BrainLargeDataset

class scvi.dataset.BrainLargeDataset(filename=None, save_path='data/', sample_size_gene_var=10000, max_cells_to_keep=None, nb_genes_to_keep=720, loading_batch_size=100000, delayed_populating=False)[source]

Bases: scvi.dataset.dataset.DownloadableDataset

Loads brain-large dataset.

This dataset contains 1.3 million brain cells from 10x Genomics. We randomly shuffle the data to get a 1M subset of cells and order genes by variance to retain first 10,000 and then 720 sampled variable genes. This dataset is then sampled multiple times in cells for the runtime and goodness-of-fit analysis.

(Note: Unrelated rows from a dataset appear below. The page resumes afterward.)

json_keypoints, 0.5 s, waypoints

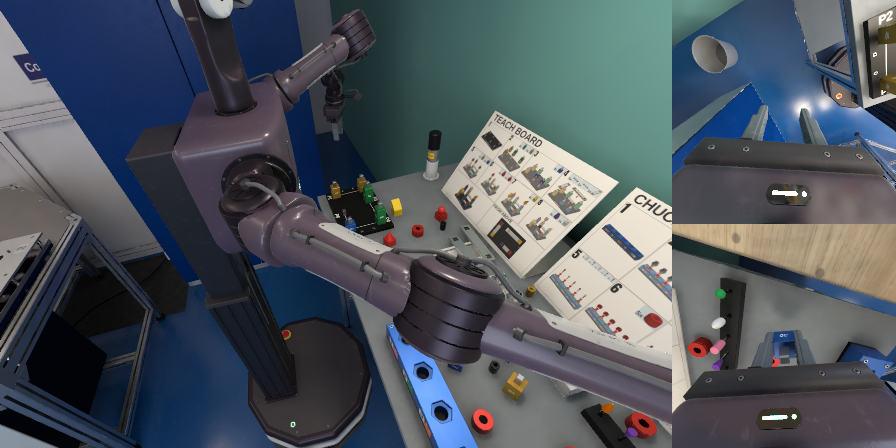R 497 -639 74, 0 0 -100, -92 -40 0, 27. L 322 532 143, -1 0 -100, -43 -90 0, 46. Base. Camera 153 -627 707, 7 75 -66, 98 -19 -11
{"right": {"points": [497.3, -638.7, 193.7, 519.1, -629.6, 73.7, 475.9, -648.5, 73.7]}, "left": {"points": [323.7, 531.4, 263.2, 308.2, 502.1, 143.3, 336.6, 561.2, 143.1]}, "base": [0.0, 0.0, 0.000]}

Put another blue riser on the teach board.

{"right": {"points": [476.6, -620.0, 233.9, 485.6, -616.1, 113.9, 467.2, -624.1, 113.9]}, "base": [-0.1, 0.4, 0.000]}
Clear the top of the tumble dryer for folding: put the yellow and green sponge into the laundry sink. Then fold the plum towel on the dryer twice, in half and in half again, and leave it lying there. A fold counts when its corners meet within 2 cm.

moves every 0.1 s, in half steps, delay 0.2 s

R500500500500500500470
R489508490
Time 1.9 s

We report imputation scores on the 10k cells and 720 genes samples only.

Parameters
  • filename (str, NoneOptional[str]) – File name to use when saving/loading the data.

  • save_path (strstr) – Location to use when saving/loading the data.

  • sample_size_gene_var (intint) – Number of cells to use to estimate gene variances.

  • max_cells_to_keep (int, NoneOptional[int]) – Maximum number of cells to keep.

  • nb_genes_to_keep (intint) – Number of genes to keep, ordered by decreasing variance.

  • loading_batch_size (intint) – Number of cells to use for each chunk loaded.

  • delayed_populating (boolbool) – Switch for delayed populating mechanism.

Examples

>>> gene_dataset = BrainLargeDataset()

Methods Summary

populate()

Populates a DonwloadableDataset object’s data attributes.

Methods Documentation

populate()[source]

Populates a DonwloadableDataset object’s data attributes.

E.g by calling one of GeneExpressionDataset’s populate_from... methods.